Cycling team tops the leaderboard

Cycling team finishes first at Philadelphia-based tournament

The men's cycling team.
The men's cycling team.
Credit: 
Supplied by Chris Hatton
Over the weekend, the Queen’s cycling team drove seven hours to Philadelphia where they participated in the first weekend of the Eastern Collegiate Cycling Conference (ECCC) from March 16 to 17. 
 
The ECCC is one of eleven conferences in the USA Cycling Collegiate, consisting of a series of cycling events spanning over a weekend with student athletes from over 70 schools. On Saturday, Queen’s participated in the Time Trial Race, whose winners are based on how quickly you can complete the course. 
 
Queen’s sits at first overall in the ECCC after their performance at Time Trial Race, 140 points ahead of second place Pennsylvania State University.
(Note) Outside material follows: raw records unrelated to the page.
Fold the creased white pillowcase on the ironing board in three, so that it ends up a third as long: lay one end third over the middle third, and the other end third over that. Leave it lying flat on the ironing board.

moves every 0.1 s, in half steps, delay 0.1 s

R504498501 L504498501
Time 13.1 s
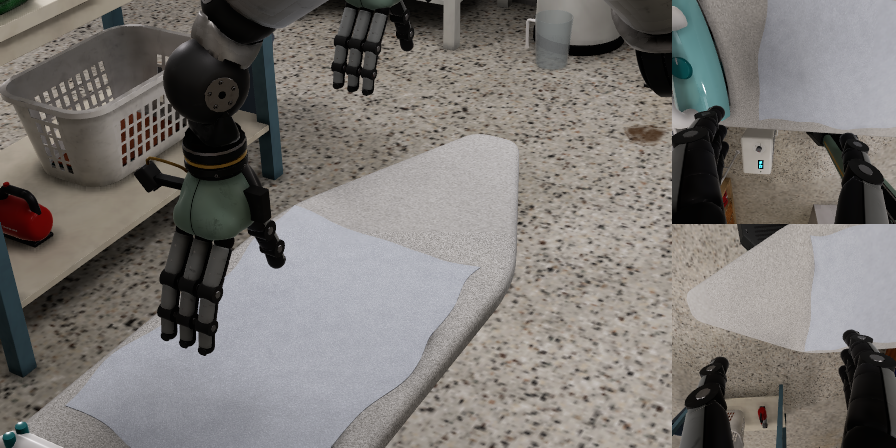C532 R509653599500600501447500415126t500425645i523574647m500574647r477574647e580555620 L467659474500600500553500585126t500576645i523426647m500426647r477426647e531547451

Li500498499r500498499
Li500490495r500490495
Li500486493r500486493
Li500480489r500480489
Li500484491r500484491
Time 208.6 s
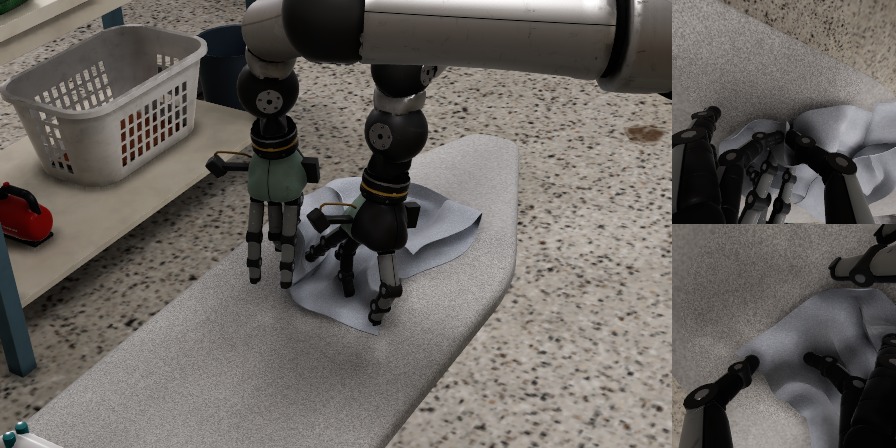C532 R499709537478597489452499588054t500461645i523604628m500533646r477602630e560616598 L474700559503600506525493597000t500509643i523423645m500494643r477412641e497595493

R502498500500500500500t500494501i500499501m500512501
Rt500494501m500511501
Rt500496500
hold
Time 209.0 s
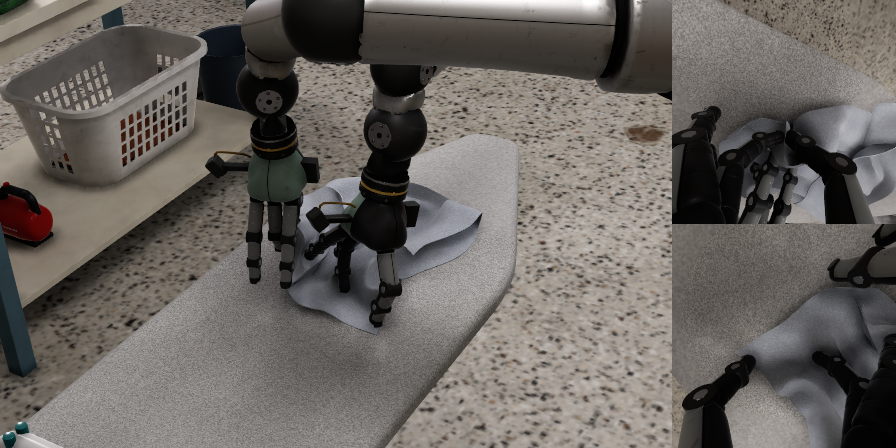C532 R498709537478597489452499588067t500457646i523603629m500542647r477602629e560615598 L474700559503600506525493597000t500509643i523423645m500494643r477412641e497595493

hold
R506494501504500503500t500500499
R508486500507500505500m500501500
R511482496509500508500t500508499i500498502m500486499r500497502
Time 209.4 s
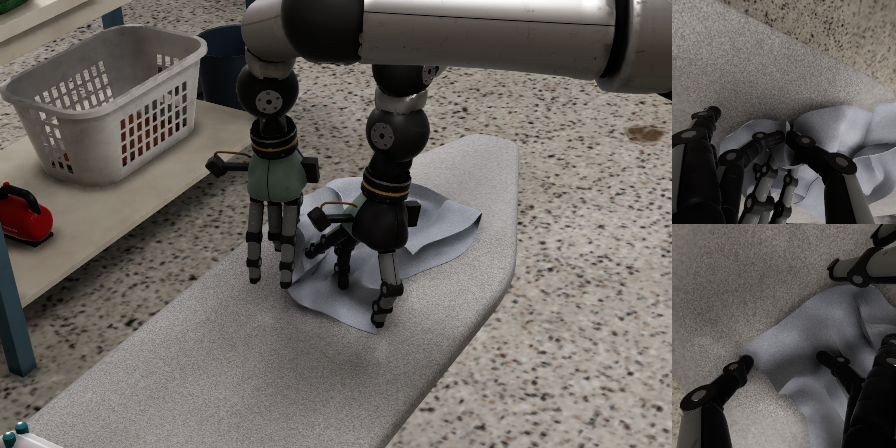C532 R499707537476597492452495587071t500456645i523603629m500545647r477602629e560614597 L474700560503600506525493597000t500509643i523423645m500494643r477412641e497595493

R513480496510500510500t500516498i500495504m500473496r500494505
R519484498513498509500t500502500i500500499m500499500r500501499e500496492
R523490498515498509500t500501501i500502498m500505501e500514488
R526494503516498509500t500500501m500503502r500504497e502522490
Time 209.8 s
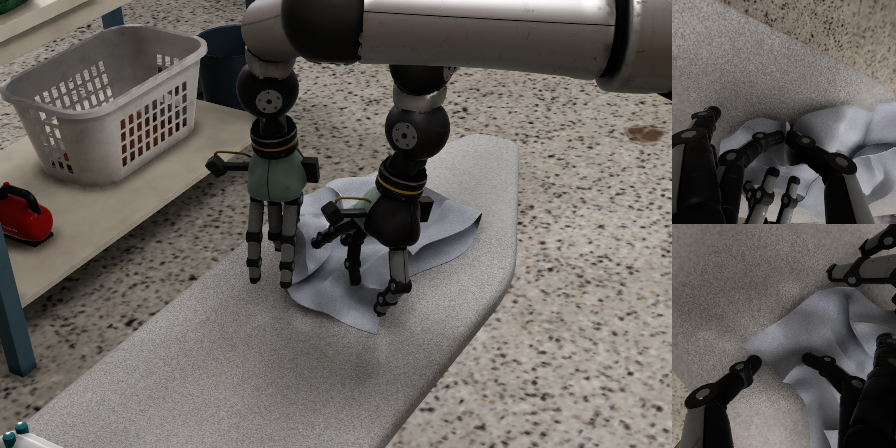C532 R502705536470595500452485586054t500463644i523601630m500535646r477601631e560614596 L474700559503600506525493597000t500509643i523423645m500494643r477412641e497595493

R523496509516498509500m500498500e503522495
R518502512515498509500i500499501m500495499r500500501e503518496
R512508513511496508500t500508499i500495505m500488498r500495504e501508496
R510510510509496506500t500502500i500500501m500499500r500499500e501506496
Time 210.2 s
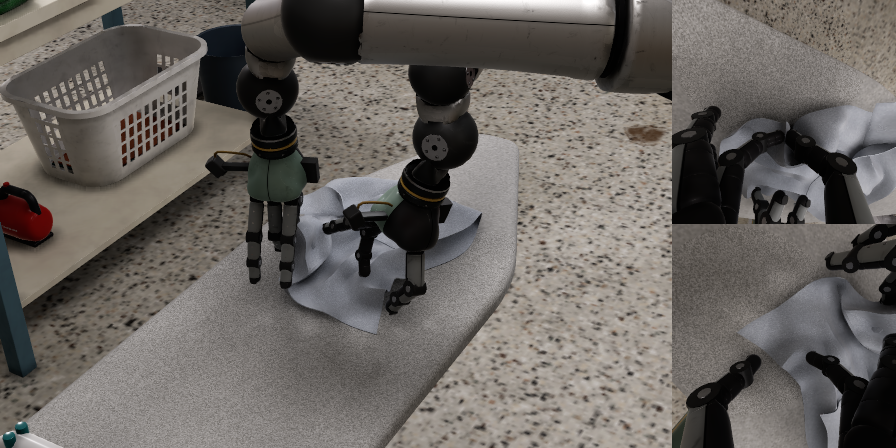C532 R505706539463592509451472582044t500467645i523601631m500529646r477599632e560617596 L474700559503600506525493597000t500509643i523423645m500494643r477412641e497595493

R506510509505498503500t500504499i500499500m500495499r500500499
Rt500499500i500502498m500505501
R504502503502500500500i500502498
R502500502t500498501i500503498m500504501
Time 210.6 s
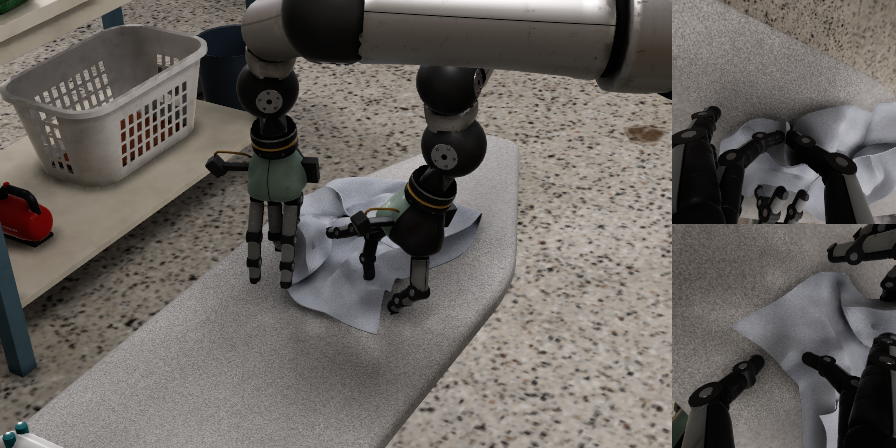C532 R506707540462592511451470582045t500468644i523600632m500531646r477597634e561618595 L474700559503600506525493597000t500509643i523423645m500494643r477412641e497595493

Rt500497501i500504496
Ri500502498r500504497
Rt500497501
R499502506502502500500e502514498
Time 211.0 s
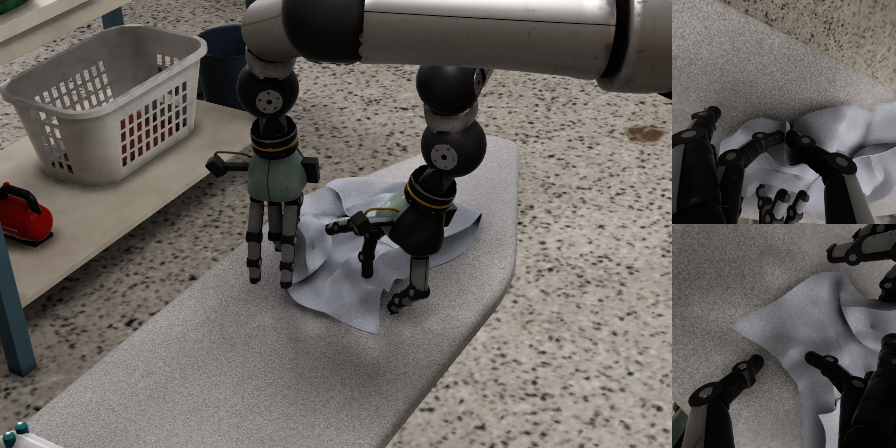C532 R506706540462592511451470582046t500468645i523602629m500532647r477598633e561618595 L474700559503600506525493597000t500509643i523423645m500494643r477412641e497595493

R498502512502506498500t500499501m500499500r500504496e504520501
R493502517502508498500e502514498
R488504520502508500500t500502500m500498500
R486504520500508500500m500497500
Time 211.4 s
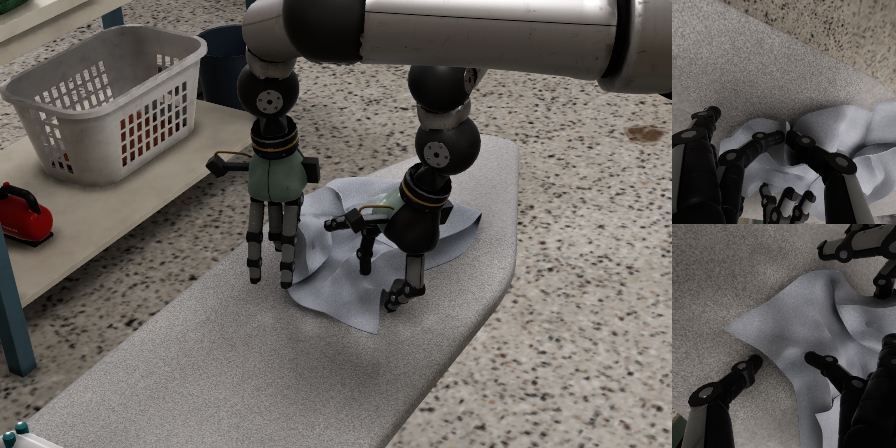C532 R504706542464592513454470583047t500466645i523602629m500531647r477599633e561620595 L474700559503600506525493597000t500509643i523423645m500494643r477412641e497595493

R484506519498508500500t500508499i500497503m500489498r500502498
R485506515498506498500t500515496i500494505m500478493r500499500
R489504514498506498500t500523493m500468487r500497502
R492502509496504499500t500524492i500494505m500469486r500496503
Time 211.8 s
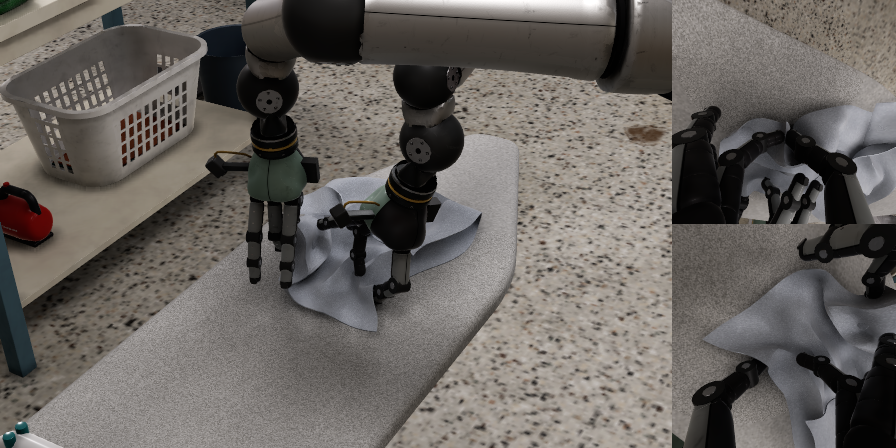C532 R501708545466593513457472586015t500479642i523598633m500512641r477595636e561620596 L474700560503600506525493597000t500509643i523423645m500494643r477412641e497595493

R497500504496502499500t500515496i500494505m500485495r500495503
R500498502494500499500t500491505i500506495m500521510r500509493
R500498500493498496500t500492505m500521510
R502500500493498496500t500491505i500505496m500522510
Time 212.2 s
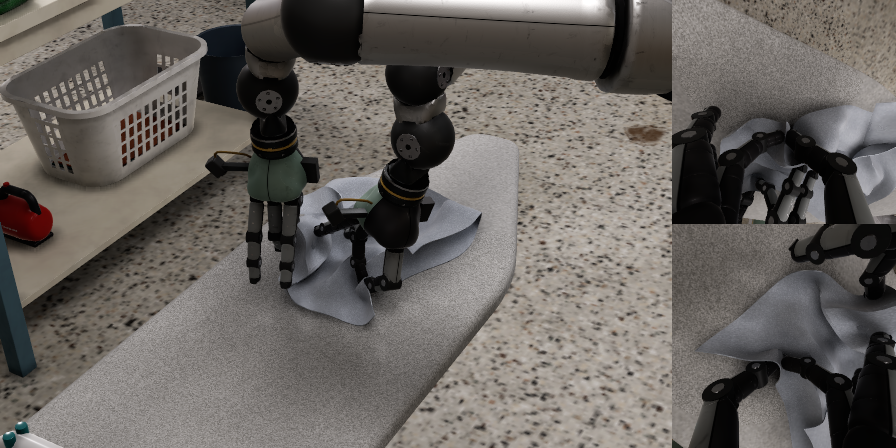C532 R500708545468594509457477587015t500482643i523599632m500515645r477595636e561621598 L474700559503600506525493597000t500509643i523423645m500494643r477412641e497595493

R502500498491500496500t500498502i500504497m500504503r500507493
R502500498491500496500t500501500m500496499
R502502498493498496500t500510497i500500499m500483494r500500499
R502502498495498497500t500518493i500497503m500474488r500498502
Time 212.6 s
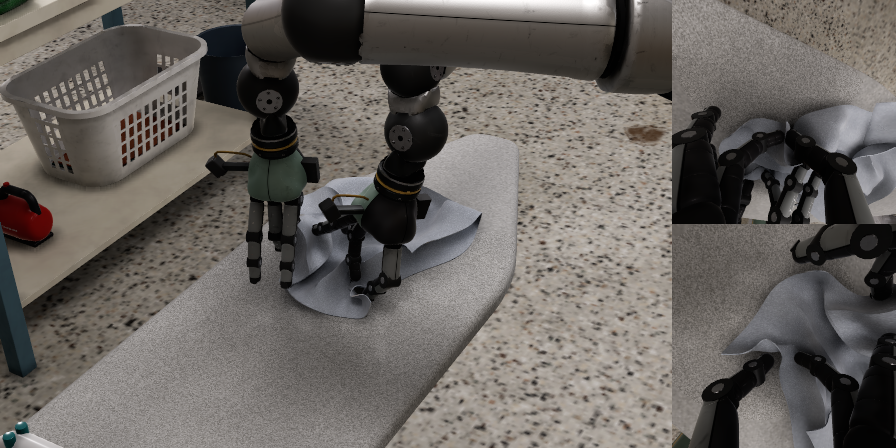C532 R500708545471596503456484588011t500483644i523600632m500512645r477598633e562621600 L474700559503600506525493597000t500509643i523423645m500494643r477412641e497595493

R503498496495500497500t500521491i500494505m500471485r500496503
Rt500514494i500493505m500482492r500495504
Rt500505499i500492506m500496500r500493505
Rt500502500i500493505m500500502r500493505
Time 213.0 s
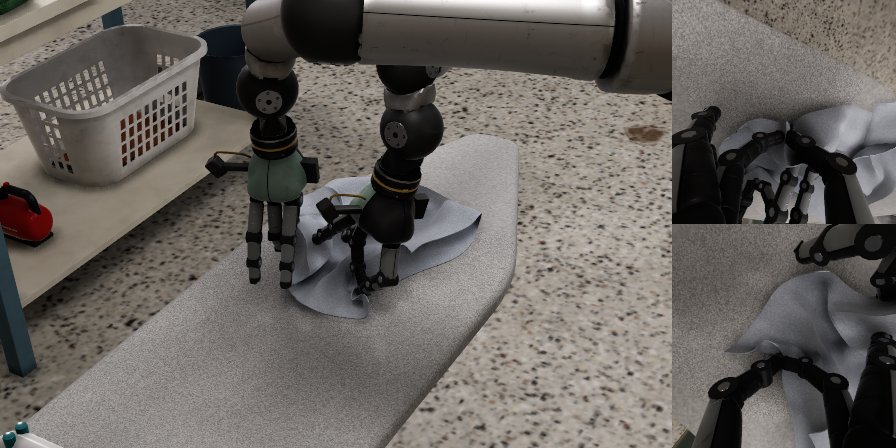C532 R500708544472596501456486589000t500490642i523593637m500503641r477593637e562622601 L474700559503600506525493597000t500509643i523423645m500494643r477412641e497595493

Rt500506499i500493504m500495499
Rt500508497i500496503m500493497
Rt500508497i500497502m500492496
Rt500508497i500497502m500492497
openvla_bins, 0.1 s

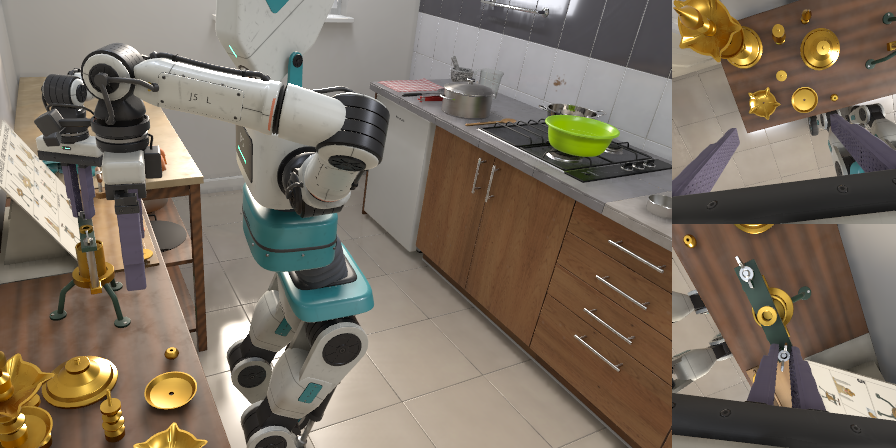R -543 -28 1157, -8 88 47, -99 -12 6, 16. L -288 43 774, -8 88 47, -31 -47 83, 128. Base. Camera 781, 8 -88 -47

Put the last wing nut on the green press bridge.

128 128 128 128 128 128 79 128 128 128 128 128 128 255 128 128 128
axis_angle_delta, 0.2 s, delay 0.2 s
McGill University, University of Toronto, and University of Ottawa are among the other Canadian universities that compete in the ECCC.
 
For their efforts over the weekend, the Gaels were recognized in the Canadian Cycling Magazine.
 
Third-year Andrew Jonker won the men’s A race, followed closely by his twin brother, Ryan, in third. 
 
On the women's side, post-grad student Chloe DesRoche won the women’s A road race, milliseconds ahead of the second-place finisher. Andrew has been a dominant force for several years on the cycling team, winning all four of his races in the fall season and helping Queen’s to reclaim the University Cup.
 
The Gaels have always been a strong competitor, winning the provincial title for eight of the past nine years. 
 
After losing the cup to the University of Toronto during the 2017-18 season, Queen’s managed to bring the Cup back home this fall. 
 
Consistent victories have been integral to the Queen’s program, according to fourth-year cycling team member Jaqueline Toole. 
 
“It’s huge for Queen’s, a Canadian university going down to the [U.S.] and winning against schools like MIT and Penn State,” she said. Student coach, captain, and fourth-year athlete Chris Hatton plays a large part in fostering this culture, pushing the team to it’s limits by encouraging everyone to do better and be more competitive. 
 
“We’ve come a long way in team culture,” Toole said. “Chris has been instrumental in that.” 
 
Hatton described his role as being like a team manager that’s able to compete in each event. He welcomes any riders to the team, regardless of their experience with cycling. 
 
“My goal this year has been to promote and grow the team as much as possible, along with creating a positive environment for all our athletes,” Hatton said. “Even though results and training are important, at the end of the day, it’s just about having fun.”
 
With another competition scheduled for this weekend in Pennsylvania, the team will look to continue and build on past successes in the last ECCC races, remaining optimistic for the coming events. 
 
“As one of the only Canadian teams, we hope to keep representing the country [and] school as best as possible,” Hatton said.